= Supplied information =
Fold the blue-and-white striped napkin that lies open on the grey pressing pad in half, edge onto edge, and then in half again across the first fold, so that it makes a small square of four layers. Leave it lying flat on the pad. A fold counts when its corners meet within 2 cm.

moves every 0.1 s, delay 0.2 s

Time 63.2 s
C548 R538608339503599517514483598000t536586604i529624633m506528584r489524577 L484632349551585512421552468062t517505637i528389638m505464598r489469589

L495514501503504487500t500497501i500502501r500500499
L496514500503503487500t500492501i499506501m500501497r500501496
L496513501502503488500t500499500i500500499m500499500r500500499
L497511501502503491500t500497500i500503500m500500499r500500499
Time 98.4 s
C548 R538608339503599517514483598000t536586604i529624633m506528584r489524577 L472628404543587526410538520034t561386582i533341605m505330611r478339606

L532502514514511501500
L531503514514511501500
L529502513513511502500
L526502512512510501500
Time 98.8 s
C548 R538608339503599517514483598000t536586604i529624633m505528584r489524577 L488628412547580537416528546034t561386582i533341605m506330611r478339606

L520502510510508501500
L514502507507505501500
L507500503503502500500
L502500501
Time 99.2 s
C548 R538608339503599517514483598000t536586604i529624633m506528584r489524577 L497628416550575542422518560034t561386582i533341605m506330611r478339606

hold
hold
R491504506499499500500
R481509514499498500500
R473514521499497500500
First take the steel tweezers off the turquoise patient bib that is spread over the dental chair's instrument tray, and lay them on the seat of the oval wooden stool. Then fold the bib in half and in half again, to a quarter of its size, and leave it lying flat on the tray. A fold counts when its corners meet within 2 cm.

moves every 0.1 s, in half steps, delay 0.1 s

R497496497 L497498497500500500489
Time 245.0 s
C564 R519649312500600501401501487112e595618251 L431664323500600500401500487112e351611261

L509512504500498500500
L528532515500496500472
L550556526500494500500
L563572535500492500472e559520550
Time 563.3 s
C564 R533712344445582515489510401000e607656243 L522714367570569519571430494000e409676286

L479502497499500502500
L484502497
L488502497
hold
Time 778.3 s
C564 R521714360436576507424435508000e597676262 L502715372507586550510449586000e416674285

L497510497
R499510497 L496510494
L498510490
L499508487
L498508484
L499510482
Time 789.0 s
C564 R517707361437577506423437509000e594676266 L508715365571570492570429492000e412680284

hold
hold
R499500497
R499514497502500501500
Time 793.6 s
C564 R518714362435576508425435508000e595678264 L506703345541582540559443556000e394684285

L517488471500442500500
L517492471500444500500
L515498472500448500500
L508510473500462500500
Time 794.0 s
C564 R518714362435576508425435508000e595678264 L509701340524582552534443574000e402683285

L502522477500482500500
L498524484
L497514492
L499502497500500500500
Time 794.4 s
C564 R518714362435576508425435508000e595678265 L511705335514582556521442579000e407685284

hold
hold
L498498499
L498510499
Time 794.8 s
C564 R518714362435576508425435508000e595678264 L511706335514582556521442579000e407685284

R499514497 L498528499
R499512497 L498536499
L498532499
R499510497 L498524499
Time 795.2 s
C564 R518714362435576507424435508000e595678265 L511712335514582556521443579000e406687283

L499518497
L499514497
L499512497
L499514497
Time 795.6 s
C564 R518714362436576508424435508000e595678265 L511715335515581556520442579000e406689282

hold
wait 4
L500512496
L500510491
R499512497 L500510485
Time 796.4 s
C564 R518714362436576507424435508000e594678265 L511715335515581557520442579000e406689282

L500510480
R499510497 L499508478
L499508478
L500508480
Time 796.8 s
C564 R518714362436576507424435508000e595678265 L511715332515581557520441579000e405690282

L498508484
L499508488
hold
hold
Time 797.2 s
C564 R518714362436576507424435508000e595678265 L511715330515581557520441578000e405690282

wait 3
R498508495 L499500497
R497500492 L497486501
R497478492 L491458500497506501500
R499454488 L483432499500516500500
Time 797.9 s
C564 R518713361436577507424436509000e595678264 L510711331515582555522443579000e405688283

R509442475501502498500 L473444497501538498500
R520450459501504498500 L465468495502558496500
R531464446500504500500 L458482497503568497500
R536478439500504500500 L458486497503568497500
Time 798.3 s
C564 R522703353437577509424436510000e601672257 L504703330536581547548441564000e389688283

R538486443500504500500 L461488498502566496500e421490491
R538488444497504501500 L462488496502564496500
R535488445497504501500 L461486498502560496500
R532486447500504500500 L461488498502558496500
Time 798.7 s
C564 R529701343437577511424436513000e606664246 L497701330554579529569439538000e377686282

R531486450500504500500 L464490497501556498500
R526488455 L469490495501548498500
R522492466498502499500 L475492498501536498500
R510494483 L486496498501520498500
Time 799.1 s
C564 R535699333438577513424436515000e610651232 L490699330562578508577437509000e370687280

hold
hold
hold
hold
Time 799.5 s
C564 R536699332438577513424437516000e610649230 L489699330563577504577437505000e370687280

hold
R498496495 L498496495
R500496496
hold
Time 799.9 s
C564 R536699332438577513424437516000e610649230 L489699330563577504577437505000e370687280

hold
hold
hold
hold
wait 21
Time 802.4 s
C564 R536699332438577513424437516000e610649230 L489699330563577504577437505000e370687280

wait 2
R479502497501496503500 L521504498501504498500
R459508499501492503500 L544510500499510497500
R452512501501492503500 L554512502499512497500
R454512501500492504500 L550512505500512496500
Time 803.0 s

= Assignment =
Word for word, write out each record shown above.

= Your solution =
Fold the blue-and-white striped napkin that lies open on the grey pressing pad in half, edge onto edge, and then in half again across the first fold, so that it makes a small square of four layers. Leave it lying flat on the pad. A fold counts when its corners meet within 2 cm.

moves every 0.1 s, delay 0.2 s

Time 63.2 s
C548 R538608339503599517514483598000t536586604i529624633m506528584r489524577 L484632349551585512421552468062t517505637i528389638m505464598r489469589

L495514501503504487500t500497501i500502501r500500499
L496514500503503487500t500492501i499506501m500501497r500501496
L496513501502503488500t500499500i500500499m500499500r500500499
L497511501502503491500t500497500i500503500m500500499r500500499
Time 98.4 s
C548 R538608339503599517514483598000t536586604i529624633m506528584r489524577 L472628404543587526410538520034t561386582i533341605m505330611r478339606

L532502514514511501500
L531503514514511501500
L529502513513511502500
L526502512512510501500
Time 98.8 s
C548 R538608339503599517514483598000t536586604i529624633m505528584r489524577 L488628412547580537416528546034t561386582i533341605m506330611r478339606

L520502510510508501500
L514502507507505501500
L507500503503502500500
L502500501
Time 99.2 s
C548 R538608339503599517514483598000t536586604i529624633m506528584r489524577 L497628416550575542422518560034t561386582i533341605m506330611r478339606

hold
hold
R491504506499499500500
R481509514499498500500
R473514521499497500500
First take the steel tweezers off the turquoise patient bib that is spread over the dental chair's instrument tray, and lay them on the seat of the oval wooden stool. Then fold the bib in half and in half again, to a quarter of its size, and leave it lying flat on the tray. A fold counts when its corners meet within 2 cm.

moves every 0.1 s, in half steps, delay 0.1 s

R497496497 L497498497500500500489
Time 245.0 s
C564 R519649312500600501401501487112e595618251 L431664323500600500401500487112e351611261

L509512504500498500500
L528532515500496500472
L550556526500494500500
L563572535500492500472e559520550
Time 563.3 s
C564 R533712344445582515489510401000e607656243 L522714367570569519571430494000e409676286

L479502497499500502500
L484502497
L488502497
hold
Time 778.3 s
C564 R521714360436576507424435508000e597676262 L502715372507586550510449586000e416674285

L497510497
R499510497 L496510494
L498510490
L499508487
L498508484
L499510482
Time 789.0 s
C564 R517707361437577506423437509000e594676266 L508715365571570492570429492000e412680284

hold
hold
R499500497
R499514497502500501500
Time 793.6 s
C564 R518714362435576508425435508000e595678264 L506703345541582540559443556000e394684285

L517488471500442500500
L517492471500444500500
L515498472500448500500
L508510473500462500500
Time 794.0 s
C564 R518714362435576508425435508000e595678264 L509701340524582552534443574000e402683285

L502522477500482500500
L498524484
L497514492
L499502497500500500500
Time 794.4 s
C564 R518714362435576508425435508000e595678265 L511705335514582556521442579000e407685284

hold
hold
L498498499
L498510499
Time 794.8 s
C564 R518714362435576508425435508000e595678264 L511706335514582556521442579000e407685284

R499514497 L498528499
R499512497 L498536499
L498532499
R499510497 L498524499
Time 795.2 s
C564 R518714362435576507424435508000e595678265 L511712335514582556521443579000e406687283

L499518497
L499514497
L499512497
L499514497
Time 795.6 s
C564 R518714362436576508424435508000e595678265 L511715335515581556520442579000e406689282

hold
wait 4
L500512496
L500510491
R499512497 L500510485
Time 796.4 s
C564 R518714362436576507424435508000e594678265 L511715335515581557520442579000e406689282

L500510480
R499510497 L499508478
L499508478
L500508480
Time 796.8 s
C564 R518714362436576507424435508000e595678265 L511715332515581557520441579000e405690282

L498508484
L499508488
hold
hold
Time 797.2 s
C564 R518714362436576507424435508000e595678265 L511715330515581557520441578000e405690282

wait 3
R498508495 L499500497
R497500492 L497486501
R497478492 L491458500497506501500
R499454488 L483432499500516500500
Time 797.9 s
C564 R518713361436577507424436509000e595678264 L510711331515582555522443579000e405688283

R509442475501502498500 L473444497501538498500
R520450459501504498500 L465468495502558496500
R531464446500504500500 L458482497503568497500
R536478439500504500500 L458486497503568497500
Time 798.3 s
C564 R522703353437577509424436510000e601672257 L504703330536581547548441564000e389688283

R538486443500504500500 L461488498502566496500e421490491
R538488444497504501500 L462488496502564496500
R535488445497504501500 L461486498502560496500
R532486447500504500500 L461488498502558496500
Time 798.7 s
C564 R529701343437577511424436513000e606664246 L497701330554579529569439538000e377686282

R531486450500504500500 L464490497501556498500
R526488455 L469490495501548498500
R522492466498502499500 L475492498501536498500
R510494483 L486496498501520498500
Time 799.1 s
C564 R535699333438577513424436515000e610651232 L490699330562578508577437509000e370687280

hold
hold
hold
hold
Time 799.5 s
C564 R536699332438577513424437516000e610649230 L489699330563577504577437505000e370687280

hold
R498496495 L498496495
R500496496
hold
Time 799.9 s
C564 R536699332438577513424437516000e610649230 L489699330563577504577437505000e370687280

hold
hold
hold
hold
wait 21
Time 802.4 s
C564 R536699332438577513424437516000e610649230 L489699330563577504577437505000e370687280

wait 2
R479502497501496503500 L521504498501504498500
R459508499501492503500 L544510500499510497500
R452512501501492503500 L554512502499512497500
R454512501500492504500 L550512505500512496500
Time 803.0 s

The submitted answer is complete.